Understanding the Proof of the Jacobian

[leospyder]

Can someone explain to me this part of the proof of the jacobian?

Idea of the Proof

As usual, we cut S up into tiny rectangles so that the image under T of each rectangle is a parallelogram.



We need to find the area of the parallelogram. Considering differentials, we have

T(u + Du,v) @ T(u,v) + (xuDu,yuDu)

T(u,v + Dv) @ T(u,v) + (xvDv,yvDv)

Thus the two vectors that make the parallelogram are

P = guDu i + huDu j

Q = gvDv i + hvDv j

I don't know what they're talking about...I can follow the rest (the cross product bla bla bla bla bla) but I don't know how they're getting these two vectors...I figured it has something to do with partial differentials but I am still confused. If anyone could provide any insight Id be appreciative.

 

[Galileo]

The notation is a bit screwy, but here's what I think they're doing.

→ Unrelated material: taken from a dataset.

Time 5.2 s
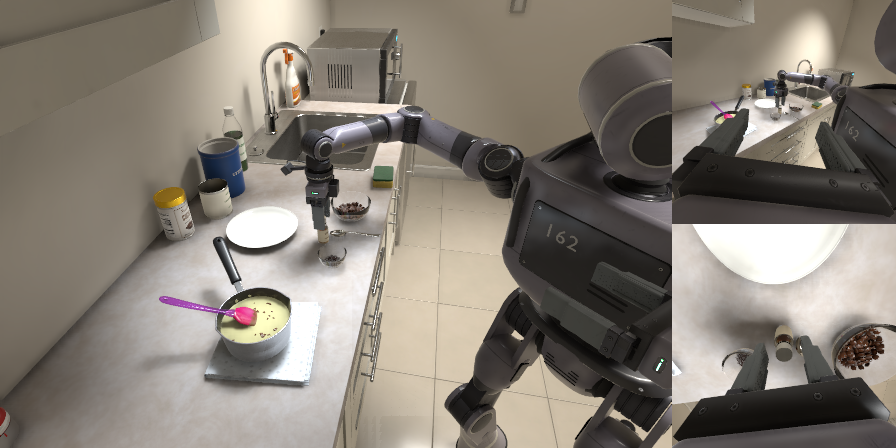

So suppose the surface is parametrised by $\vec T(u,v)$.
Take a small rectangle in the domain with dimensions $\Delta u, \Delta v$, the bottom left corner being the point $(u_0,v_0)$.
The image of this rectangle is a patch of area, which can be approximated by the parallelogram formed by the vectors:

$$\vec T(u_0+\Delta u,v_0)-\vec T(u_0,v_0)$$
and
$$\vec T(u_,v_0+\Delta v)-\vec T(u_0,v_0)$$ (a picture helps here).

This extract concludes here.